What follows are my reflections. I make no greater claim for them but offer them in the spirit of exchange and dialogue.
I recently wrote about reflections on the meaning of the phrase “you liberate yourself”. This week I find myself thing about another term that appears in this principle i.e, the “others”.
It’s a subject that reminds me of the following material in Silo’s Human Landscape (the third book in the collection Humanize the Earth).
Personally I find the chapter a bit heavy going but the rewards are well worth the effort.
III. The Human Body as the Object of Intention
1. The body, as a natural object, is subject to natural modifications, and thanks to human intention is, of course, susceptible to transformation—not only in its most external expressions but also in its innermost functioning. One’s own body takes on its greatest significance when viewed in this way—as the prosthesis of intention. However, a social process intervenes between the immediate (unmediated) governance of one’s own body and the adaptation of the body to the needs and purposes of others. This process does not depend on the isolated individual but entails others as well.
2. Ownership of my psychophysical structure is given by my intentionality, while external objects present themselves to me as only indirectly subject to my control (through the action of my body) and outside of my immediate ownership. There is a particular type of object, however, that I intuit as the property of a foreign intention, and that is the body of the other.
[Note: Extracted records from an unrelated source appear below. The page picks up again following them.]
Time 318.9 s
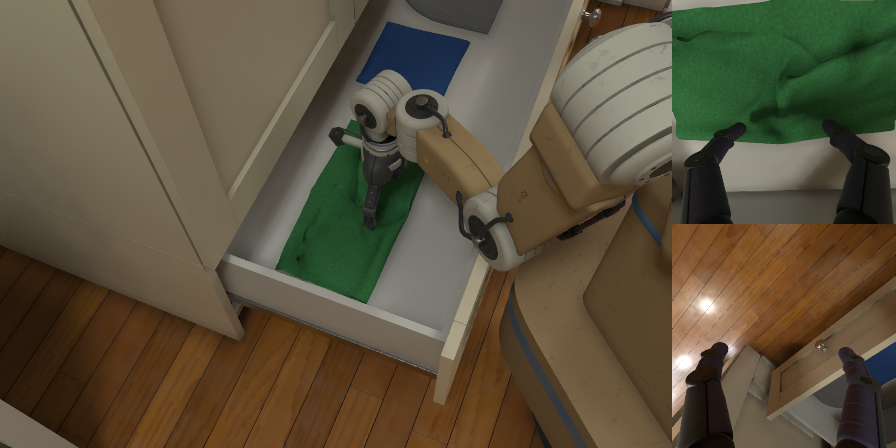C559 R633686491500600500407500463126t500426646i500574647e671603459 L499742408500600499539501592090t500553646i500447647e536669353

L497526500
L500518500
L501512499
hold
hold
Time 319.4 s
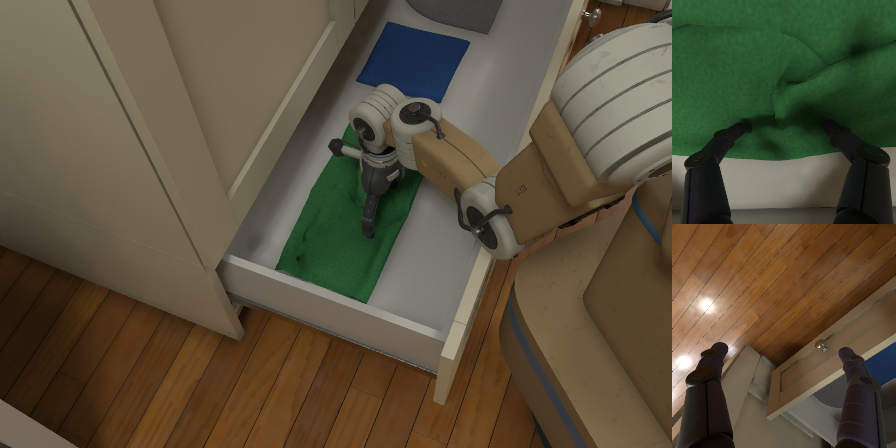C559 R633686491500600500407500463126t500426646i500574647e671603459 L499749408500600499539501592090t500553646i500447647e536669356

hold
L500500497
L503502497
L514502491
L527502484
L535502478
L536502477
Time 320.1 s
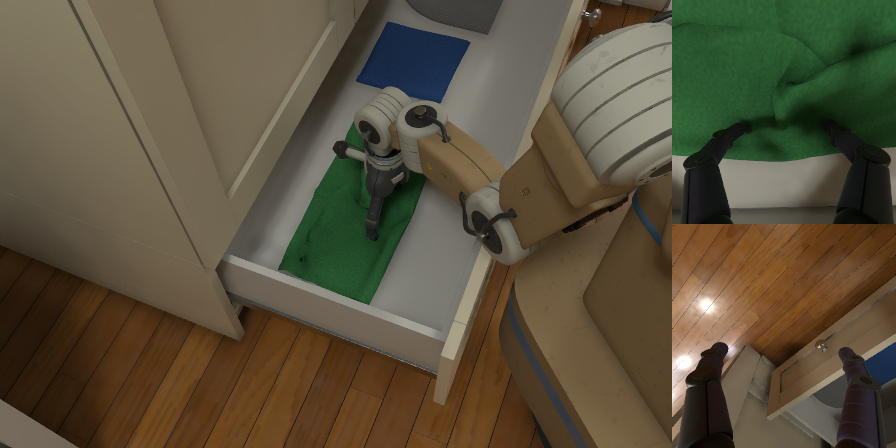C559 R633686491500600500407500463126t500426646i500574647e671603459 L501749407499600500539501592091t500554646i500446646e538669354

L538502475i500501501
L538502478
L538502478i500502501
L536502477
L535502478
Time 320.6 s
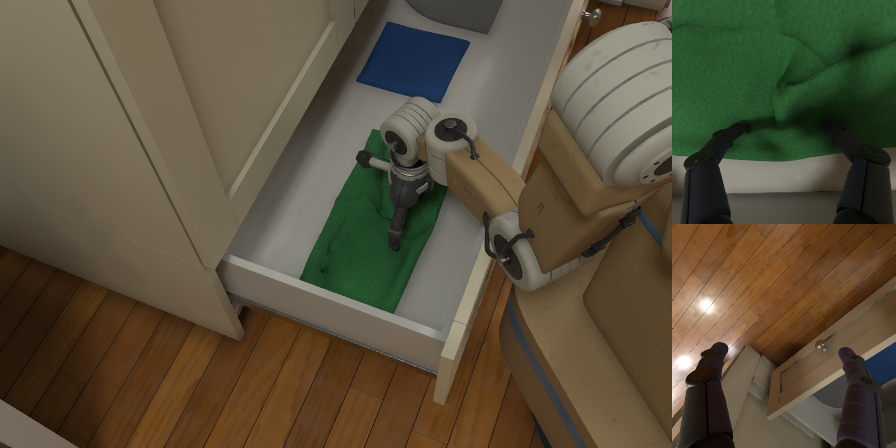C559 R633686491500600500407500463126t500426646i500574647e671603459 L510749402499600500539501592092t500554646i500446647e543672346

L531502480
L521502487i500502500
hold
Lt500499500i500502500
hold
That otherness puts me in the position of being “seen from outside,” seen from someone else’s intention. My vision of the other is, therefore, an interpretation—a landscape extending to every object that carries the mark of human intention, whether produced or used today or in the past.
In that human landscape I can obliterate the intention of others by considering them prostheses of my own body, in which case I must “empty” them of their subjectivity, at least in those areas of thought, feeling, or action that I wish to control directly. But this objectification of others necessarily dehumanizes me as well, and so I justify this situation by claiming that it is the consequence of “Passion,” “God,” “A Cause,” “Natural Inequity,” “Fate,” “Society,” and so forth.
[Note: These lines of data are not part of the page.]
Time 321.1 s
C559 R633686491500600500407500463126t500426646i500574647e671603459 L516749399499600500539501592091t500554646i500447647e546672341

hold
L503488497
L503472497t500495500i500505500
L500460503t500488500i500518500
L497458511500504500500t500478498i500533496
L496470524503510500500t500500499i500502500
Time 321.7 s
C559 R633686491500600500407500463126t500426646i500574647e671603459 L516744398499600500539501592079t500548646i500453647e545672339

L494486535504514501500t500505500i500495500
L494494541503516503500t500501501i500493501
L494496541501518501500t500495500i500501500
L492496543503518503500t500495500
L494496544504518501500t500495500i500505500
If, like me, you find that exposition a bit difficult here’s something based a talk Silo gave on the Psychology of the Image, September 9, 1989 in Potrerillos, Argentina.
Some say we have to “treat the other as the other wants to be treated”. But we don’t know what the other really wants, or how they feel. And we certainly can’t tell them what they should do. For us the emphasis is placed on my action leaving me with a memory of having acted with unity.
I recognize in the other an intentionality like mine, and a field of freedom that places limits on me. We are not alone, isolated in our own consciousness. On the contrary we are inter-connected, we influence others and they influence us. From this point of view it is not indifferent to your evolution what you do, or how you treat others.